How can I use similarities between the trajectories of gene expression time series plots to infer the same similarities between gene functions as if I had used TFBS distribution information or gene expression distance matrices derived from them? How are similarities between mRNA gene expression pattern properly determined? What is the best way to predict or infer still unknown gene functions based on similarities or correlation measures between time series plot trajectories?
TFBS stands for Transcription Factor Binding Sites, which are promoter-specific for each gene. A promoter is controlling gene expression. Gene expression measures the mRNA concentration at each time point. The mRNA changes over time can be defined or inferred by two methods, which convey the same information by using 2 different dimensions:
1.) The Time Series Plot Trajectories use the Y value for each time point to infer how much mRNA was present at this time
2.) The TFBS determine the level of transcription because it is regulated by the Transcription Factors (TFs), which bind to the TFBSs.
So actually the TFBS are the cause and the trajectory of the time series plots is the consequence. But both refer to the same event but the describe and quantify it by completely different means / dimensions.
TFBS distributions must be defined by the nucleotide sequence (A, T, C, G), to which a particular TF (mostly a protein) binds and spacial indicates telling distances expressed or measured in the number of nucleotides separating them. But some TFBS overlap one another. The exact TFBS distribution is probably still subject of debate for many promoters.
Some extremely smart genomic scientists must have agreed on a method to rank the similarities of gene expression patterns (i.e. transcriptional similarities) by converting the TFBS distributions between promoters in distance matrices following a complex algorithm I cannot understand. However, it allows the put the genes in an order that their ranking reflects the similarities of the impact that the different promoter-specific TFBS distribution of on transcription. I refer to this order as the true similarity between genes.
Now since the same information is encoded in the trajectory of the time series plots of transcription levels I was trying to find a way to rank the trajectories of the time series plots in such a way that the relative similarity order between genes is the same as if I had used TFBS distribution information.
If I had succeeded I could have used the trajectories of time series plots, which is much easier to use, to predict the same kind of similarities between genes than if I had used TFBS distribution information or distance matrices derived from TFBS information.
There was an R package, which claimed to be able to achieve this, but despite trying for long time I could not get it to work. Are you good in R and Python? These are the only two programming languages I know.
The task my adviser gave me to figure out as part of my dissertation was to predict the function of genes, which we don't know yet, using similarities between the trajectories of time series plots based on the assumption that - the more similar the gene expression pattern between genes, i.e. the higher the correlation between gene expression patterns - the more similar are the functions of those genes.
My problem is that there are so many different mathematical methods to determine, compare and rank the similarities and to calculate the correlations between the trajectories of time series plot each of which yielding a different relative similarities between genes. For a long time I was trying to figure out the best way to determine, which way of similarity calculation would be best until I realized that there is no right or wrong, or better or worse way to calculate the similarities / correlations between time series plot trajectories. I realized that the relative order of similarity rankings between genes must be the same as if these genes were ranked based on their true relative similarities, which I am supposed from trajectories of time series plots. Since TFBS distributions are the most direct measure of expression patterns, whichever sorting method puts my time series plots into the same relative order, which I would have gotten if I had based my similarity sorting on TFBS information.
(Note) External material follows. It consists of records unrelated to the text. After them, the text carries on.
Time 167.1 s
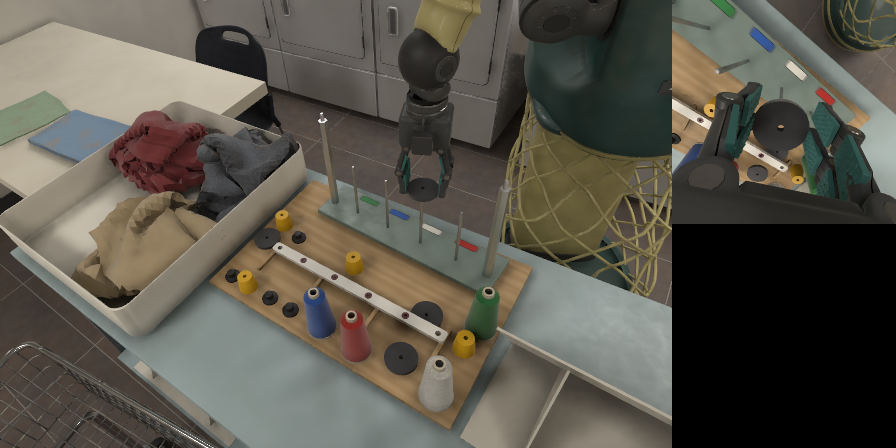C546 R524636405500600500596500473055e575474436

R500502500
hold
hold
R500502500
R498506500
This is how far I was able to follow the train of thought of my adviser. What I could not figure out is how to actually determine the similarities between temporal gene expression pattern because again there are many ways. One can use Pearson Correlation, Time Wrap, phase shift, periodicity parameter and many other parameter by which certain types of trajectory properties can be described, compared and ranked. Now the problem is that the expression pattern of some genes is considered periodic whereas others are not. So if I used the period length, suddenly I'd have N/A values for all the genes that lack a periodic expression pattern. That is where I got stuck and why I could not include any of this in my dissertation. Nobody could explain me how to measure, compare and rank time series plot trajectories.
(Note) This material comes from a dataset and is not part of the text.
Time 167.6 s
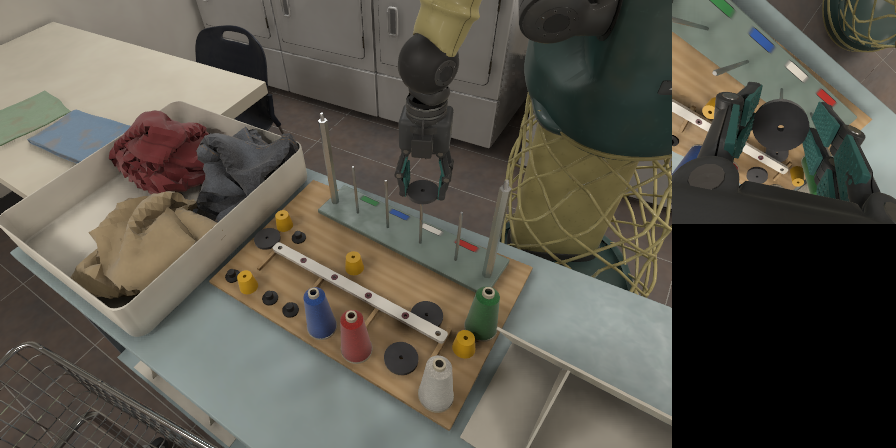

Do you have any idea? Does this task even make sense? This is how far I understand it but I cannot figure out how to solve it in such a way that people would be happy with my solution, Please help if you can.
Please somebody help fast with detailed explanation because if I can figure this out within the coming week i can still include it in my dissertation. In case I can I have a realistic chance to graduate this fall semester. I must either graduate or die because my GA funding did not get extended into this academic year causing me to starve because I have no income and don't know where to go.